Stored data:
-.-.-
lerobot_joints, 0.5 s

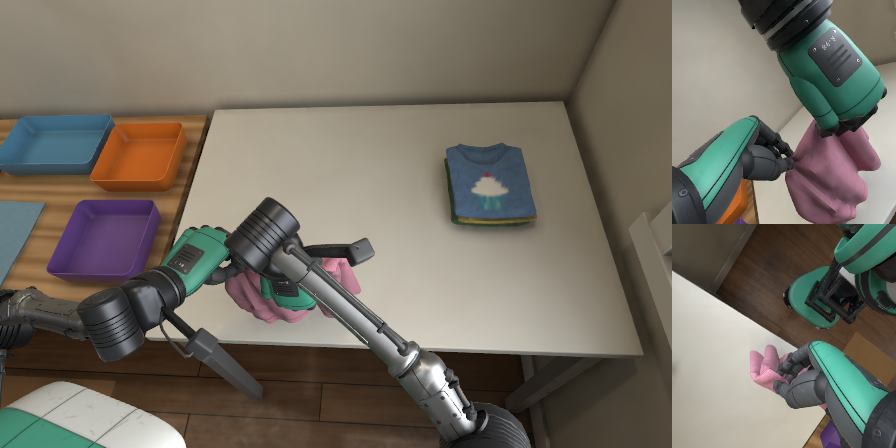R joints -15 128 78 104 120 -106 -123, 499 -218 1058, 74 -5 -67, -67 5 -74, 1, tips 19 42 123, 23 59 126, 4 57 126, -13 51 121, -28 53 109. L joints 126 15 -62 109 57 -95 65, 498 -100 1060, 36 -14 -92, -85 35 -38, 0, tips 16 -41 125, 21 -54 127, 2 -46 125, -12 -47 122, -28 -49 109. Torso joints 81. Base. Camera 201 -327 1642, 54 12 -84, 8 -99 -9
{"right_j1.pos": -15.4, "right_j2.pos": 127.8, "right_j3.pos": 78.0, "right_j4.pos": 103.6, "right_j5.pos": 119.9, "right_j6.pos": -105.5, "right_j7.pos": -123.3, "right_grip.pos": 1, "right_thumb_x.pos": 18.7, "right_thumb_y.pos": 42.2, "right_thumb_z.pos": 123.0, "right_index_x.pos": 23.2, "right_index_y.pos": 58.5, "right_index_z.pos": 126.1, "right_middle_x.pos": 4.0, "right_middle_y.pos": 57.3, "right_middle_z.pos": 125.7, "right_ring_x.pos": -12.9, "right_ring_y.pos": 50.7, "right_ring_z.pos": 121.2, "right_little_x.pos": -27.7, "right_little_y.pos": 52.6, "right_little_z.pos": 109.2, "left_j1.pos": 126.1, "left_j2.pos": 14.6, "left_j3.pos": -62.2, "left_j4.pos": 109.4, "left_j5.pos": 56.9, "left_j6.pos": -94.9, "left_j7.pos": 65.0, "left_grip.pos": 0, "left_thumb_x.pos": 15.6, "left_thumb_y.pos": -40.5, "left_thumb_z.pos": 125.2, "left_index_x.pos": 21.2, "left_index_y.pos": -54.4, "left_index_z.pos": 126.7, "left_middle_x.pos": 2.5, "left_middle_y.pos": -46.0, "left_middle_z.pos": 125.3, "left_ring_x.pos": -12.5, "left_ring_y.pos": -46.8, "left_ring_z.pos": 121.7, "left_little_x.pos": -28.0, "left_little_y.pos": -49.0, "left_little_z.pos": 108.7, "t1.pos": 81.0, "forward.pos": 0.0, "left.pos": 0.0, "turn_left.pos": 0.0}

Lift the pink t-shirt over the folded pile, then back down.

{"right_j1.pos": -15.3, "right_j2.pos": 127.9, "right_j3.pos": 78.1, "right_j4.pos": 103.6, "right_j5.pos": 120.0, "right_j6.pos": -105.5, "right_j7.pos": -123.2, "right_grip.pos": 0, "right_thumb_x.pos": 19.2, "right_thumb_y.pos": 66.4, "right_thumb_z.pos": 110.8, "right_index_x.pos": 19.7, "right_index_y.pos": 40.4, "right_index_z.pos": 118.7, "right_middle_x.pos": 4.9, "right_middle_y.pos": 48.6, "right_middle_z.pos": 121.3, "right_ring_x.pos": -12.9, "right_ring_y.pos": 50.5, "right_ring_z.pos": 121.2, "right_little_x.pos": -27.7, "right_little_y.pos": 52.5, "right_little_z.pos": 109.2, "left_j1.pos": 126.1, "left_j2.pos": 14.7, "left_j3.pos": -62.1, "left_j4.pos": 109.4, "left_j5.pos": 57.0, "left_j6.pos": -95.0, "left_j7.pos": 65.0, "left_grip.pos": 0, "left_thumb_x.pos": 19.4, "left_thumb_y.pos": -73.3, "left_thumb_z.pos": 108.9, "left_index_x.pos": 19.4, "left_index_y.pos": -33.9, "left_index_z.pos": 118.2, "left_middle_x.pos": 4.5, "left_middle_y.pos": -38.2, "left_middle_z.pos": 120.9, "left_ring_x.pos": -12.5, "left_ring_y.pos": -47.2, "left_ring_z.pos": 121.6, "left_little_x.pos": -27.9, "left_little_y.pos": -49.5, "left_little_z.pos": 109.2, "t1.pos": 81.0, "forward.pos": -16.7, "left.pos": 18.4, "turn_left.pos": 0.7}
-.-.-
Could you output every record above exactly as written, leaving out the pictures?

lerobot_joints, 0.5 s

R joints -15 128 78 104 120 -106 -123, 499 -218 1058, 74 -5 -67, -67 5 -74, 1, tips 19 42 123, 23 59 126, 4 57 126, -13 51 121, -28 53 109. L joints 126 15 -62 109 57 -95 65, 498 -100 1060, 36 -14 -92, -85 35 -38, 0, tips 16 -41 125, 21 -54 127, 2 -46 125, -12 -47 122, -28 -49 109. Torso joints 81. Base. Camera 201 -327 1642, 54 12 -84, 8 -99 -9
{"right_j1.pos": -15.4, "right_j2.pos": 127.8, "right_j3.pos": 78.0, "right_j4.pos": 103.6, "right_j5.pos": 119.9, "right_j6.pos": -105.5, "right_j7.pos": -123.3, "right_grip.pos": 1, "right_thumb_x.pos": 18.7, "right_thumb_y.pos": 42.2, "right_thumb_z.pos": 123.0, "right_index_x.pos": 23.2, "right_index_y.pos": 58.5, "right_index_z.pos": 126.1, "right_middle_x.pos": 4.0, "right_middle_y.pos": 57.3, "right_middle_z.pos": 125.7, "right_ring_x.pos": -12.9, "right_ring_y.pos": 50.7, "right_ring_z.pos": 121.2, "right_little_x.pos": -27.7, "right_little_y.pos": 52.6, "right_little_z.pos": 109.2, "left_j1.pos": 126.1, "left_j2.pos": 14.6, "left_j3.pos": -62.2, "left_j4.pos": 109.4, "left_j5.pos": 56.9, "left_j6.pos": -94.9, "left_j7.pos": 65.0, "left_grip.pos": 0, "left_thumb_x.pos": 15.6, "left_thumb_y.pos": -40.5, "left_thumb_z.pos": 125.2, "left_index_x.pos": 21.2, "left_index_y.pos": -54.4, "left_index_z.pos": 126.7, "left_middle_x.pos": 2.5, "left_middle_y.pos": -46.0, "left_middle_z.pos": 125.3, "left_ring_x.pos": -12.5, "left_ring_y.pos": -46.8, "left_ring_z.pos": 121.7, "left_little_x.pos": -28.0, "left_little_y.pos": -49.0, "left_little_z.pos": 108.7, "t1.pos": 81.0, "forward.pos": 0.0, "left.pos": 0.0, "turn_left.pos": 0.0}

Lift the pink t-shirt over the folded pile, then back down.

{"right_j1.pos": -15.3, "right_j2.pos": 127.9, "right_j3.pos": 78.1, "right_j4.pos": 103.6, "right_j5.pos": 120.0, "right_j6.pos": -105.5, "right_j7.pos": -123.2, "right_grip.pos": 0, "right_thumb_x.pos": 19.2, "right_thumb_y.pos": 66.4, "right_thumb_z.pos": 110.8, "right_index_x.pos": 19.7, "right_index_y.pos": 40.4, "right_index_z.pos": 118.7, "right_middle_x.pos": 4.9, "right_middle_y.pos": 48.6, "right_middle_z.pos": 121.3, "right_ring_x.pos": -12.9, "right_ring_y.pos": 50.5, "right_ring_z.pos": 121.2, "right_little_x.pos": -27.7, "right_little_y.pos": 52.5, "right_little_z.pos": 109.2, "left_j1.pos": 126.1, "left_j2.pos": 14.7, "left_j3.pos": -62.1, "left_j4.pos": 109.4, "left_j5.pos": 57.0, "left_j6.pos": -95.0, "left_j7.pos": 65.0, "left_grip.pos": 0, "left_thumb_x.pos": 19.4, "left_thumb_y.pos": -73.3, "left_thumb_z.pos": 108.9, "left_index_x.pos": 19.4, "left_index_y.pos": -33.9, "left_index_z.pos": 118.2, "left_middle_x.pos": 4.5, "left_middle_y.pos": -38.2, "left_middle_z.pos": 120.9, "left_ring_x.pos": -12.5, "left_ring_y.pos": -47.2, "left_ring_z.pos": 121.6, "left_little_x.pos": -27.9, "left_little_y.pos": -49.5, "left_little_z.pos": 109.2, "t1.pos": 81.0, "forward.pos": -16.7, "left.pos": 18.4, "turn_left.pos": 0.7}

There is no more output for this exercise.